Monday, 27 July 2015
Hall 2 (Scottish Exhibition and Conference Centre)
I. T. Kim, M. J. Song, Y. B. Kim, and M. W. Shin (School of integrated Technology, Yonsei University)
Graphene nanosheets have received much attention in electrochemical energy research areas because of its remarkable properties such as high specific surface area and electrical conductivity. The properties satisfy various requirements for electrochemical device’s electrode. In that application, the enhancement of the oxygen reduction reaction (ORR) activity has been considered as one of the important issues. For enhancing ORR activity, various precious metal catalysts have been investigated in spite of their high prices. In recent years, research efforts have been focused on developing various non-metal catalysts for overcoming the disadvantage of metal catalysts.

                  Most of carbon-based non-metal catalysts were synthesized via expensive method such as chemical vapor deposition (CVD) method. The method is not suitable for mass production method. In this study, we synthesized nitrogen and boron co-doped graphene nanosheets (BNG) from graphene oxide (GO) by simple microwave-hydrothermal method. The synthesis time can be significantly reduced result from assistance of microwave heating. The synthesis process includes doping and reduction process. The samples were prepared under different reduction temperature conditions. For observing the morphology of samples, we carried out scanning electron microscopy (SEM). From Raman spectra analysis, we confirmed that intensity ratio (ID/IG) increased with reduction temperature. And we investigated chemical composition and bonding configuration of the BNG samples by X-ray photoelectron spectroscopy (XPS). The results of XPS analysis demonstrated that co-doping and reduction process are successfully achieved.

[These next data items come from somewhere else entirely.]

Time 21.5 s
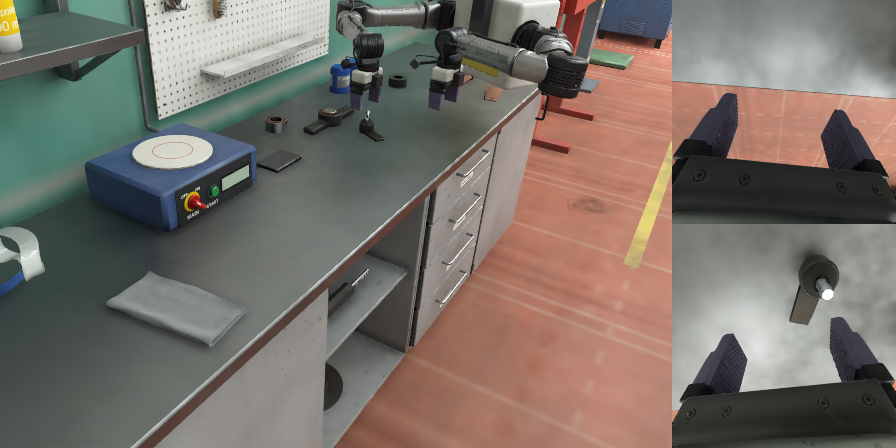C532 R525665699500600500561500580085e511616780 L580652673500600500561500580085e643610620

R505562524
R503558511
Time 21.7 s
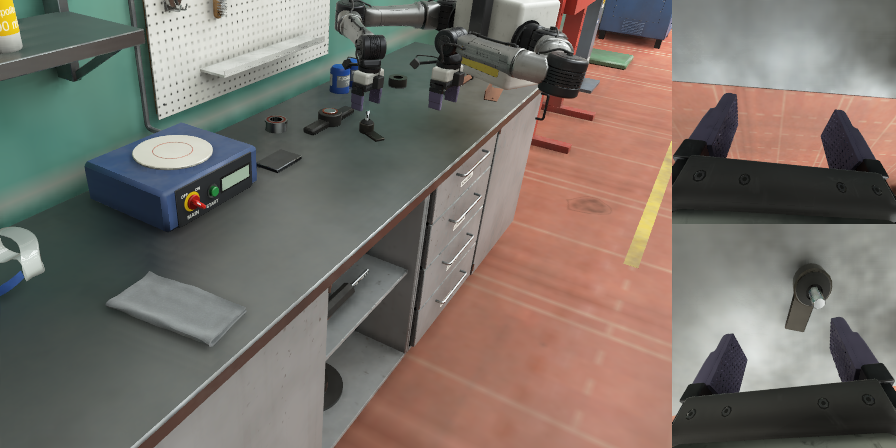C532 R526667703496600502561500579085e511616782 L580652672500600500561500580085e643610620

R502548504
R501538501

Catalytic activities were characterized by three-electrode system. Linear sweep voltammetry (LSV) was measured in 0.1M KOH electrolyte purged oxygen gas over 1 h, with a 1500 rpm electrode rotation speed and a 10 mVs-1 scan rate. The LSV results revealed that co-doped samples show higher ORR activity compared to that of non-doped sample and the activity is enhanced with reduction temperature.

 

Acknowledgement

This research was supported by the MSIP(Ministry of Science, ICT and Future Planning), Korea, under the “IT Consilience Creative Program” (NIPA-2014-H0201-14-1002) supervised by the NIPA(National IT Industry Promotion Agency)